Fire-ravaged cathedral won’t host Mass for first time since French Revolution

By Associated Press
Published: December 24, 2019, 7:52pm
5 Photos
Flames and smoke rise from Notre Dame cathedral in Paris as firefighters tackle the blaze on April 15, 2019.
Flames and smoke rise from Notre Dame cathedral in Paris as firefighters tackle the blaze on April 15, 2019. (AP Photo/Michel Euler) (thibualt camus/Associated Press) Photo Gallery

PARIS — Notre Dame Cathedral is unable to host Christmas services for the first time since the French Revolution, because the Paris landmark was too deeply damaged by this year’s fire.

So its exiled clergy, choir and congregation are celebrating the holiday in another Gothic church next to the Louvre Museum instead.

The accidental April blaze consumed the medieval monument’s roof and collapsed its spire, and reconstruction is expected to take several years. Officials say the structure is too fragile to let visitors inside, and there’s still a risk of poisoning from the tons of lead dust released with the flames.

Christmas Eve and Christmas Day services will be held in the Saint-Germain l’Auxerrois church, once used for French royalty. Notre Dame’s rector, Monsignor Patrick Chauvet, will celebrate Mass there today for Notre Dame’s faithful, accompanied by song from some of Notre Dame’s now-itinerant choir.

A wooden liturgical platform was constructed in the Saint-Germain church to resemble Notre Dame’s own. The cathedral’s iconic 14th century sculpture “The Virgin of Paris,” which survived the fire, is also on display.

The world-renowned cathedral has seen plenty of upheaval since its first stone was laid in 1163. It halted services after revolutionaries overthrew the monarchy and declared Notre Dame “a temple of reason,” but resumed religious activities under Napoleon in 1803, according to cathedral officials.

It kept going during two world wars, and Nazi occupation.
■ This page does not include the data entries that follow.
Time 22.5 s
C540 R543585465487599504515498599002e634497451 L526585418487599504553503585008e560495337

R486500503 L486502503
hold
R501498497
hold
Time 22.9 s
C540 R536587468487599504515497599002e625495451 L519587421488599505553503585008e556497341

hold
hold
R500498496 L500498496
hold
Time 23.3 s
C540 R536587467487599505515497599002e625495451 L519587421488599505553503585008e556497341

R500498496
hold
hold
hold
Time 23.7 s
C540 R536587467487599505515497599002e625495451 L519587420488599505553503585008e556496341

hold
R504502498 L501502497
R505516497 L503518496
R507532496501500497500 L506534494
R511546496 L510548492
Soldiers guarded its Christmas Mass in 2015, weeks after France’s deadliest-ever terror attacks.

Today, Notre Dame’s twin towers still look over the Ile de la Cite island at the heart of Paris, attracting tourists taking selfies along the surrounding quays.

But this holiday season, its facade is shielded by scaffolding instead of the huge Christmas tree that normally graces its esplanade.